Šnipiškės was named after a rich merchant Povilas Šnipka (Šnipis), who lived in the 16th century, and owned the land plots in the area. During the Interwar period various tourist guides in Vilnius used the Šnipiškis spelling.

Its alternative names in other languages include: Snipiszki; שניפּישאָק.

==History==
Šnipiškės was first mentioned in the historic documents of Vilnius in the 16th century. In 1536, in order to improve connection with the Vilnius city (the Old Town), Sigismund I the Old, the Grand Duke of Lithuania, ordered Ulrich Hosius to build a bridge over Neris, today known as the Green Bridge. It was a wooden bridge with masonry pillars and gates as well as rooms for the bridge guards and customs officers. Šnipiškės developed near the bridge as a suburb of Vilnius.

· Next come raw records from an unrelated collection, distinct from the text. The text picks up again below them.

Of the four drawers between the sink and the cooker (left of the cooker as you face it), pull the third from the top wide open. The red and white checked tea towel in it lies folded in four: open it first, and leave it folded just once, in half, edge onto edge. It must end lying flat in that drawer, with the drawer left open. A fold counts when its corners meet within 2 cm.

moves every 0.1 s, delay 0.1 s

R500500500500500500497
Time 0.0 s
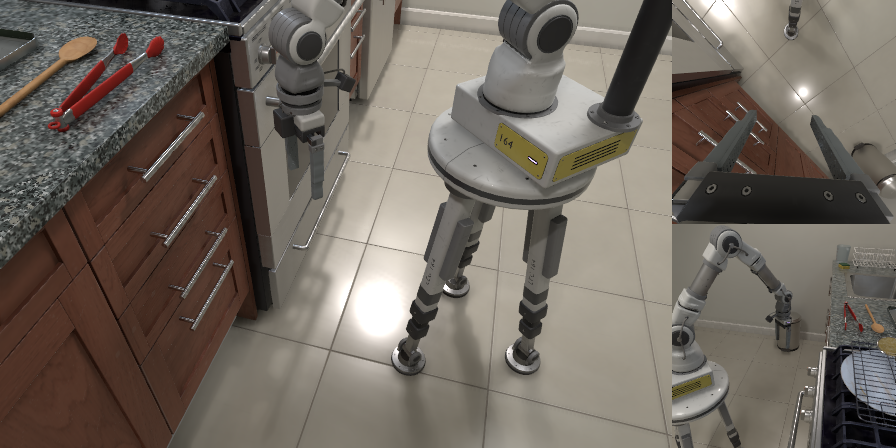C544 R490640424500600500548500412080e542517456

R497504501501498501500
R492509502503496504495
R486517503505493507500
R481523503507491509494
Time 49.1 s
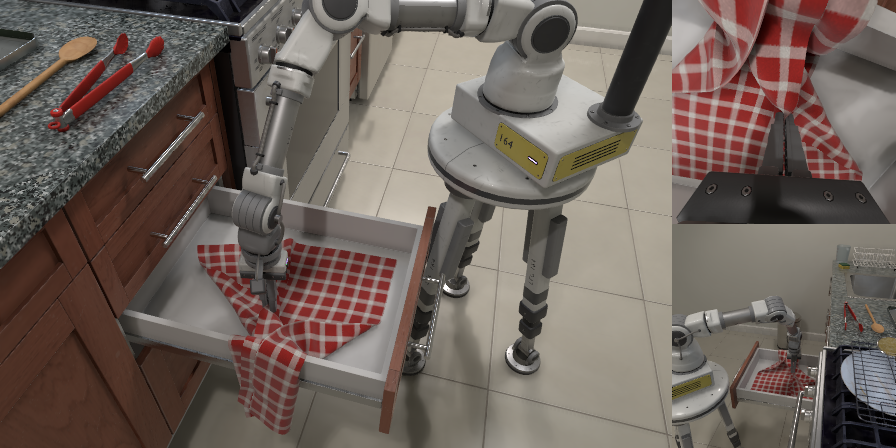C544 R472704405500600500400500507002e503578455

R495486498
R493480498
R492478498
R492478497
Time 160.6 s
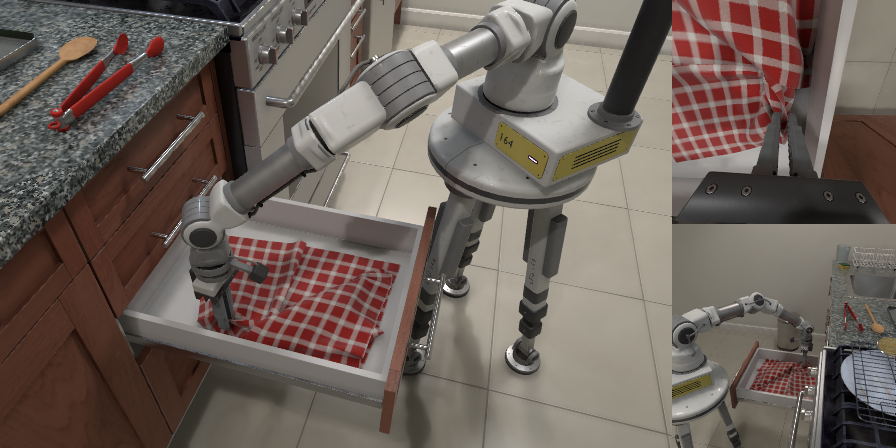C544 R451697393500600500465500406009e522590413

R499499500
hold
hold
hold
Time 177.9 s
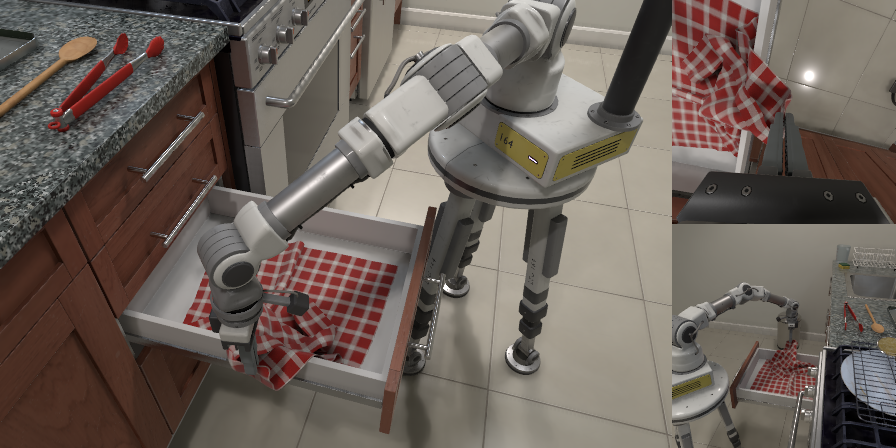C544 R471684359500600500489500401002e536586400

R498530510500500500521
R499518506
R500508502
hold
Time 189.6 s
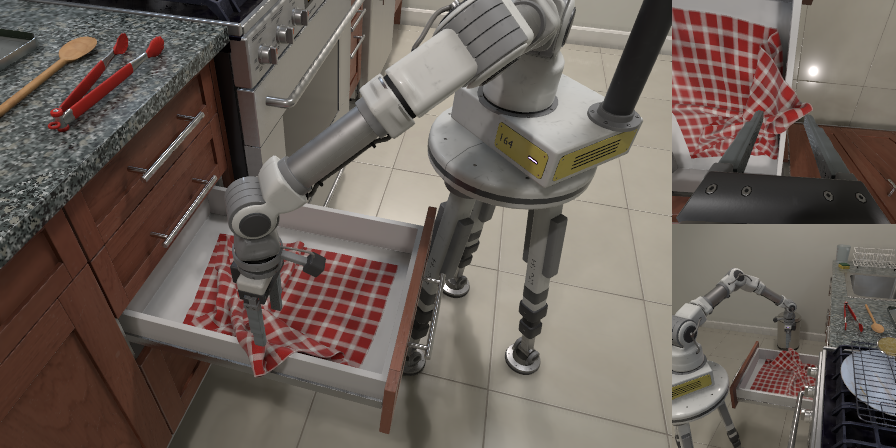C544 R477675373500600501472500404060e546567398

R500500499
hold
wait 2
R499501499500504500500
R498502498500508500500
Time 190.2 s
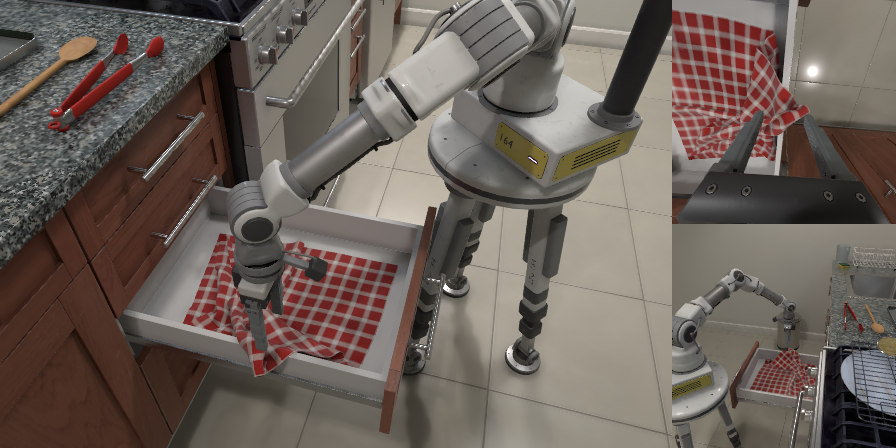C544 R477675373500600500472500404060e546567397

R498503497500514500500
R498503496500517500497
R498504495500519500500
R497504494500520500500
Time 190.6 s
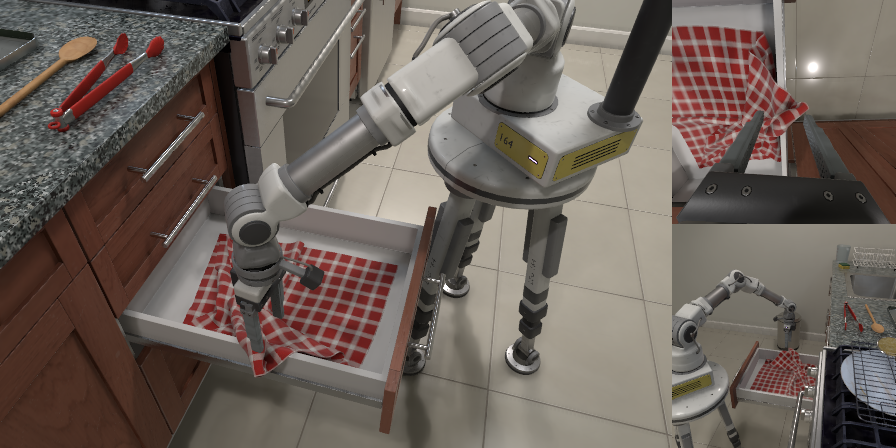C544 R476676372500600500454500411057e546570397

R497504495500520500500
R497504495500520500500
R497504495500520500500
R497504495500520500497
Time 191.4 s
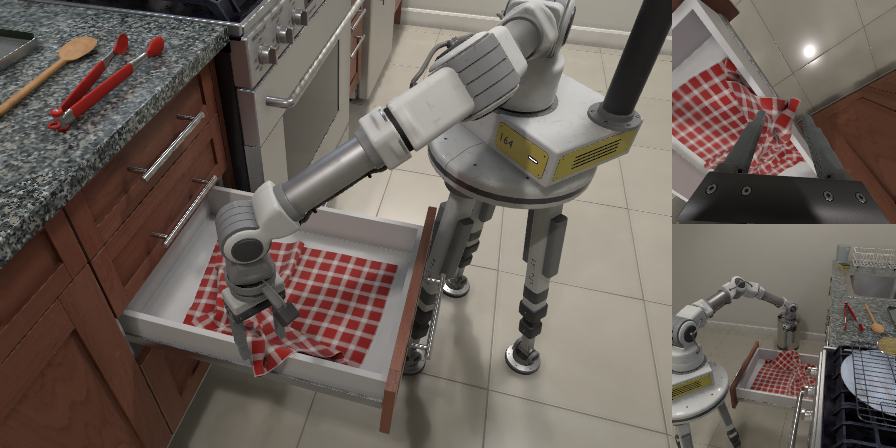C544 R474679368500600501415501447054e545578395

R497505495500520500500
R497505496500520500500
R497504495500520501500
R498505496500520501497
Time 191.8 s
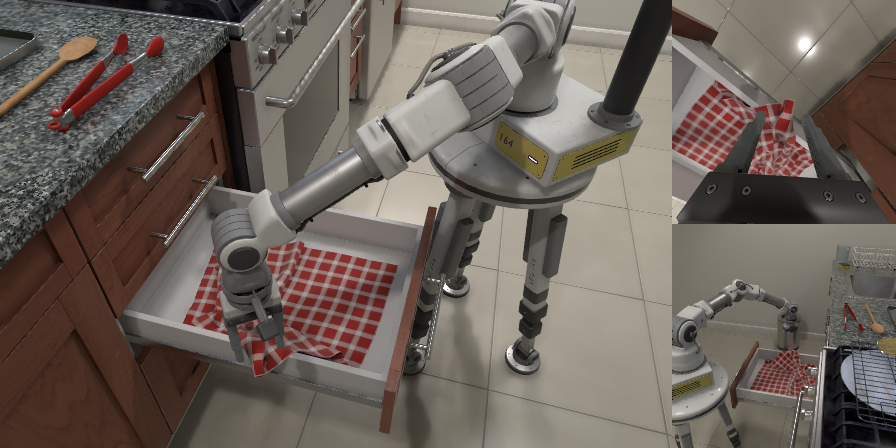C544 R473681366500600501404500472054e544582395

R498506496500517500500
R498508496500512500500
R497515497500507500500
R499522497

In the second half of the 17th century, Šnipiškės were governed by the Astikai family and later by Eustachy Wołłowicz. Over the time, various plots of land in this area were owned by Walerian Protasewicz, the bishop of Vilnius, and the Oginskiai family. In the 17th century, Šnipiškės were mostly owned by the Sapiega family and in 1697 a land plot near Neris was donated to the Jesuit Order by Jan Kazimierz Sapieha.

==Art==
In 2013-2015, a Mosaic Route was developed in the historic part of Šnipiškės, addressing the area's connection with the ceramic workshops, for which the district was well-known in XVII-XVIII centuries. A mosaic route was created by local children and joining adults during Street Mosaic Workshops, initiated by the Laboratory of Urban Games and Research "Laimikis.lt" as part of the historic area's research and cultural revitalisation program. The route embraced Fino, Krokuvos, Kintų streets and a territory between Fino and Kintų. After the renovation of the area in 2021 only some parts of the Mosaic Route remained.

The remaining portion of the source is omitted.